Le conjoint du commerçant

  • Le commerçant personne physique peut vivre en mariage ou sous le régime du PACS. Il faut mesurer l’influence de la vie de couple sur l’activité commerciale. Il devrait a priori y avoir un cloisonnement entre la vie professionnelle et la vie familiale du commerçant. Cependant, le faits sont différents.
  • Le commerçant bénéficie parfois de l’aide de son conjoint dans l’exercice de son activité. Quel est le statut juridique de ce conjoint au regard de l’activité commerciale ? La situation du conjoint collaborateur du commerçant varie-t-elle selon qu’il y ait mariage, PACS ou concubinage ?
  • Quelles effets produisent les différents régimes matrimoniaux sur les rapports du commerçant avec son conjoint et plus généralement sur l’activité commerciale. Exemple : un commerçant puisant dans le patrimoine commun du ménage et fini par faire faillite, quelles sont les conséquences de cette faillite sur la situation patrimoniale de son conjoint ? Se pose également la question de l’évolution du statut du couple au regard de l’activité commerciale.

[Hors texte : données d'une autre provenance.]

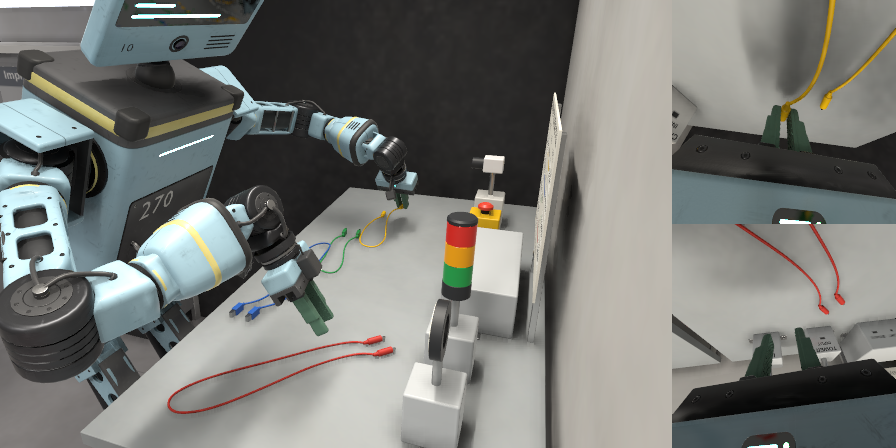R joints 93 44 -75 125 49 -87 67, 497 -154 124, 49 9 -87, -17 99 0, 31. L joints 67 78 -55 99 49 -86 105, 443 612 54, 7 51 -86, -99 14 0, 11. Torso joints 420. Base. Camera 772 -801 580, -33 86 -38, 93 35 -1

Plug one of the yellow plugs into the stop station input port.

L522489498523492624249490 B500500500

L’évolution de la législation du mariage au regard de la situation du commerçant

  • Les femmes mariées ne pouvaient exercer le commerce que sous la tutelle de leurs époux. En revanche, les femmes non mariées pouvaient librement exercer le commerce. La société a évolué, la loi du 13 juillet 1907 donnaient à la femme mariée le droit de disposer de ses biens propres sans pour autant supprimer l’incapacité civile de la femme mariée.
  • La loi du 18 février 1938 : elle supprimait l’incapacité civile de la femme mariée, cela lui donnait en théorie la possibilité de faire du commerce en nom propre. Cependant ce texte ne changeait en rien la pratique antérieure.
  • Il a fallu attendre la 2nde guerre mondiale pour voir le législateur faire évoluer sérieusement la place de la femme mariée dans l’activité commerciale. La loi du 22 septembre 1942 permettait alors l’exercice du commerce par la femme mariée sans l’autorisation du mari mais le mari pouvait faire opposition dans l’intérêt de la famille, intérêt apprécié par le juge en cas de litige.
  • Loi du 23 décembre 1955 : chacun des deux époux peut librement exercer sa profession commerciale également.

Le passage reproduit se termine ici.